ENCORE JOURNEY: Near-death experience gives anesthesiologist new purpose

Dr. Frank Artress, left, dresses a wound in Mdori, Tanzania. San Francisco Chronicle photo by Carlos Avila Gonzalez.


Dr. Frank Artress' encore moment came at 18,500 feet.

Climbing Mount Kilimanjaro was supposed to be a celebration of his 50th birthday, but it nearly ended in death for the cardiac anesthesiologist from Modesto, Calif.

Struggling for breath in the thin atmosphere near the top of the mountain, with his lungs slowly filling with fluid and his heart racing, the cardiac anesthesiologist was in a bad state. He knew he had the signs of high-altitude pulmonary edema. The terrain was too treacherous to descend the way he had come, and he had to keep going to the top in order to go back down the other side.

“I thought how stupid it would be to die without ever giving anything back to society,” he told San Francisco Chronicle reporter Meredith May, who recounted Artress's story in “Doctor Finds Higher Calling When Death Knocks.”

After barely surviving this ordeal, Artress and his wife, Susan Gustafson, found a new purpose. When they returned home, their sports cars, signed Picassos and swimming pool had lost their allure. Artress told May, "It looked like we were at someone else's garage sale, looking at all their junk."

They sold almost all of their possessions, Artress quit his job, they moved to Africa and he became a "bush doctor" who serves impossibly poor people in Tanzania. “You can save someone here with $1.50 worth of antibiotics," he told May. "The heartbreak of Africa is that people don’t have access to that most basic care, so they are dying of completely preventable diseases.”
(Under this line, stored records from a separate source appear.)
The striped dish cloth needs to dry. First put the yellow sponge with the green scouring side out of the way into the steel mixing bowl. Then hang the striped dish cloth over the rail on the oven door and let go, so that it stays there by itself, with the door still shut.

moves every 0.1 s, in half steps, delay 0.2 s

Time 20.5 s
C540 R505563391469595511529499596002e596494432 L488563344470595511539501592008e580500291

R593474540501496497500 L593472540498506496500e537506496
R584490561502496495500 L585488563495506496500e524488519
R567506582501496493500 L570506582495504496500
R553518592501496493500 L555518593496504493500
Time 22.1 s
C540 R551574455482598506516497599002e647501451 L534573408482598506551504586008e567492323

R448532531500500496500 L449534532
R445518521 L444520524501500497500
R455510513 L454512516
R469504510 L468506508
Artress learned to practice tropical medicine by trial and error and via the Internet. After working for two years in a clinic, he and Gustafson stocked up their Land Rover and began treating patients at orphanages and tribal villages. They later bought a 20-foot bus that they turned into a mobile clinic.

With the help of friends, relatives and volunteers, they formed the Foundation for African Medicine and Education in 2004 and raised enough money to build what will be the first hospital in Karatu, a city of 180,000. Now under construction, it will also include the city's first freshwater well.